Hey. You can search around; there's a current Pitt CCM fellow & a former fellow @ Pitt on this board.
I did anesthesiology residency there, and am doing CCM fellowship in Michigan. In all honesty, I likely would have stayed at Pitt for fellowship if not for compelling personal reasons to head a bit west, since it would have been an easy transition. I did my four ICU months as required by residency, and then two elective months as a senior resident. I'm VERY happy where I am, and loved my time in the 'burgh. Since I only saw the fellows (albeit for 6 months) and didn't actually do the training, take this with a grain of salt:
Probably the single biggest name in ICU still; I interviewed away from Pitt, and literally EVERY program director asked "Why would you leave Pitt to do training elsewhere?" Stand-alone CCM department whose Chair is ICU section editor of JAMA, tons of money, huge research efforts, and Drs. Angus, Kellum, Kochaneck, Kahn, Pinsky and others will get you published. Clinically, you get exposed to EVERYTHING - the flagship (UPMC Presbyterian) has a 22 bed CTICU (the usual, along with ECMO, VADs, and IABP), SICU, SICU-overflow, 23 bed Trauma ICU, Neurotrauma ICU and two floors of Neurovascular ICU, along with a 28 bed Transplant ICU. AND on call, you cover the whole hospital for codes and rapid-response calls. Plain and simple, you'll see it at Pitt. And your attendings will come from surgery, medicine, anesthesiology, and emergency medicine. EVERY day (not weekends) you get a fantastic lecture, from experts. My impression is that you get outstanding exposure - whether or not you want it.
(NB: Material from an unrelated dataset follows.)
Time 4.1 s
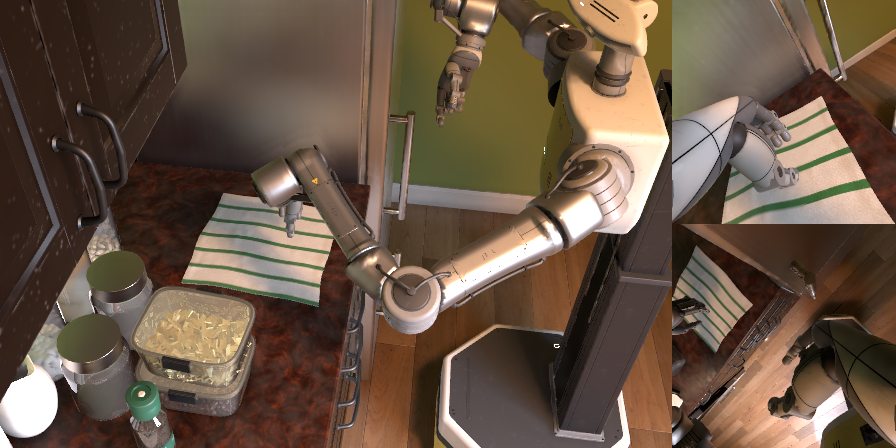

There are too many beds for you to have residents working beneath you. You get all the procedures, 'cause they won't get done on their own. You can't help but learn everything. But in comparison to where I am now, Pitt seems to treat fellows as super-senior residents, whereas I feel I'm treated like a junior attending now. As a resident in the ICU at Pitt, I can remember maybe 3 or 4 instances in which I was rounding with a fellow as my "leader", and there are several ICUs in which you simply do not run rounds without the attending there. Sum total: great exposure, lots of clinical work, not a ton of autonomy.